章节字数:3369 更新时间:19-10-31 08:48
季七北还在忐忑不定中坐立难安,家仆已经动作迅速效率极高的把人请过来了。
一同过来的还有王柳氏和木桃。
钟离裴走得很稳当,只是脸色苍白,神情淡漠。
方海川虽然困,不过勉强打得起精神,衣服干爽整齐,明显不是喝了酒的那身,飘着淡淡的清香。
季七北惊呆了,他们只是分开了一个时辰不到吧。
怎么做到的?!
秦珠走到钟离裴面前,厉声问:“裴儿,你怎么搞的,弄得这么憔悴?”
钟离裴理都不带理的,坦坦荡荡地无视之。
王柳氏欠身道:“我们母子多日未见,昨夜说了许久的话,耽误他歇息了。”
秦珠皮笑肉不笑道:“有什么话,非得夜深人静了说?说到觉都不睡,妹妹也太能讲了点,看把裴儿累的。”说着,她像是不经意似的,用指头戳了戳钟离裴的肩膀,暗自施力。
钟离裴明显站不稳,笔直往后倒去,方海川大步一迈,用身子顶住他,揉揉眼睛问季七北:“临安城哪家包子好吃啊?饿死了。”
季七北浑然不知刚才发生了什么,懵懵懂懂接上方海川的问话:“我也不清楚。”
凌术将一切尽收眼底,揣起手不疾不徐道:“今日集市,街上热闹,晚了可吃不到好吃的包子了。”
方海川两手一拍,“那快走吧!”响亮的巴掌拍在钟离裴的耳边,强迫他清醒些许。
钟离老家主嘱咐钟离合照顾好季七北,加派人手,保护好这几个孩子。
一行人浩浩荡荡出了门,集市上用马车简直是自取灭亡,钟离合再怎么尊贵也不会这种时候作。
于是他们上了一家茶楼,包了雅间,分里外两层,钟离合和季七北他们坐一起喝喝茶,听听曲儿,完全不记得外间那俩人都没吃早饭。
外间就是给钟离裴和方海川的,安静得吓人。
凌术编了个事由出来看他们,方海川正扶着钟离裴,一直在拍他的后背。
“这样没用。”
凌术一看便知,将两人面前的盆踢近,再一指点上钟离裴的后背,曲指一撞,一根银针从钟离裴前胸的穴位上飞出。
钟离裴“哇”一下吐得天昏地暗。
方海川给他倒了杯水,再询问凌术:“这不会有事吧?”
“吐完就好了。”凌术对钟离裴表示佩服:“这很疼,你还真能忍。”
钟离裴无力地摇摇头,虚弱道:“我不能连累娘亲。”
季七北走后,在自己屋里躺平的钟离裴惊醒,拖着醉酒后不能自已的身体,拉着方海川一起跌进池塘,吓得王柳氏和木桃惊叫连连。
方海川更是骂了十几声:“钟离裴你有病吧!”
两人刚换好衣服,家仆便来传唤。
钟离裴醉酒反应还在,精神恍惚,走路都在飘,没办法,他只能一针扎入穴位,用疼痛恢复行动能力。
是个狠人。
凌术忍不住对他竖起大拇指。
“这家人真是奇奇怪怪。”方海川小声嘀咕,“我还是早点回天行阁吧,呆久了浑身发痒。”

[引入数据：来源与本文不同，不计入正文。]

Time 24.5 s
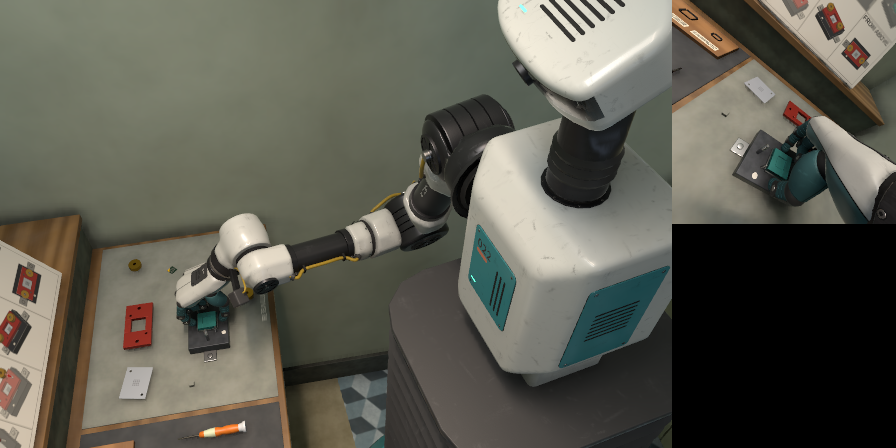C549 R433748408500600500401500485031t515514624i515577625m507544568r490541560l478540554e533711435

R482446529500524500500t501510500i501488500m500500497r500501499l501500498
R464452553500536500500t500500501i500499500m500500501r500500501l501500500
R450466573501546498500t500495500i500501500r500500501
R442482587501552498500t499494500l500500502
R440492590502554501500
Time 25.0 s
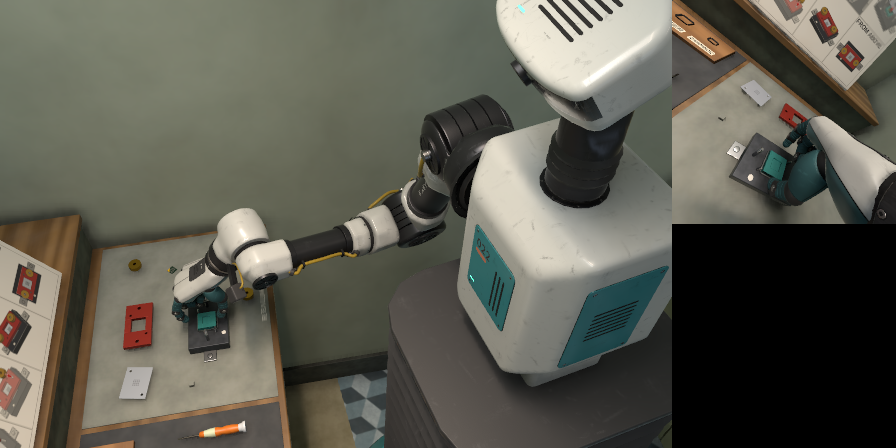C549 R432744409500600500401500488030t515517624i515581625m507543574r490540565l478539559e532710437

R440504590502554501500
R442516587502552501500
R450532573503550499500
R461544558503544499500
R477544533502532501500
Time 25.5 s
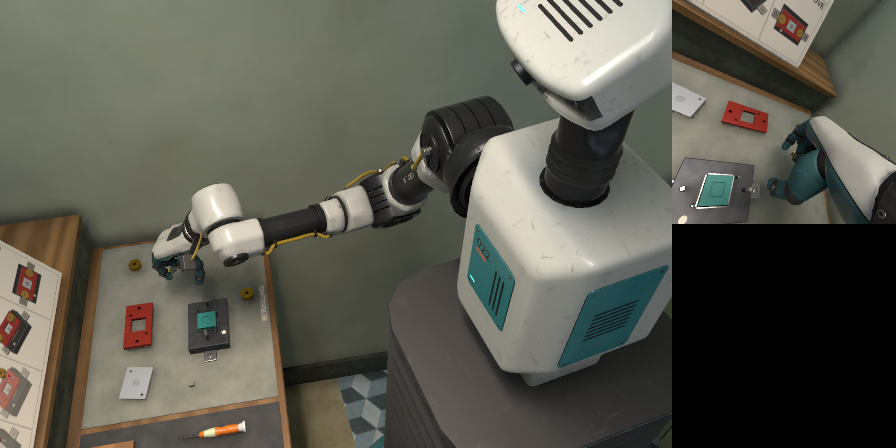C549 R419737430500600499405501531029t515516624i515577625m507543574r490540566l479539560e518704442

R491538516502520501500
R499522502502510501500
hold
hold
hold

钟离裴默默挪开,自己扶着桌子,瞥了眼里间,对凌术道:“去盯着季七北吧,他那个脑子就是个摆设。”
凌术耸耸肩,若无其事地走回去。
方海川头一回心疼钟离裴,“生在这种家族,你也是够惨的。”
“也许吧。”钟离裴摸了下冰凉的额头,“身不由己,怨天尤人也没用。”
“你可长点心吧。”方海川压低声音道:“我觉得有鬼,哪有那么巧的事啊。”
方海川指的是他前脚背钟离裴回去,后脚大夫人就来喊人,不是有鬼是什么?
“我知道。”钟离裴睨着方海川,难以置信他也有此等智力,“是木桃。”
“什么!”方海川忍不住大声,又怕里头听见,改为咕哝般的音量:“那你为什么留着?”
“有个精明能干的丫鬟伺候为什么不留?”钟离裴反问:“只要我和我娘没把柄给她抓,又何足畏惧?”
“……”
方海川惊呆了。
“我入天行阁后,娘亲就没人照顾了,木桃虽然是大夫人派来的,但针对的其实是我,我不在,她就会安安分分伺候娘亲。”钟离裴很清楚这一点,所以至今没有揭穿木桃。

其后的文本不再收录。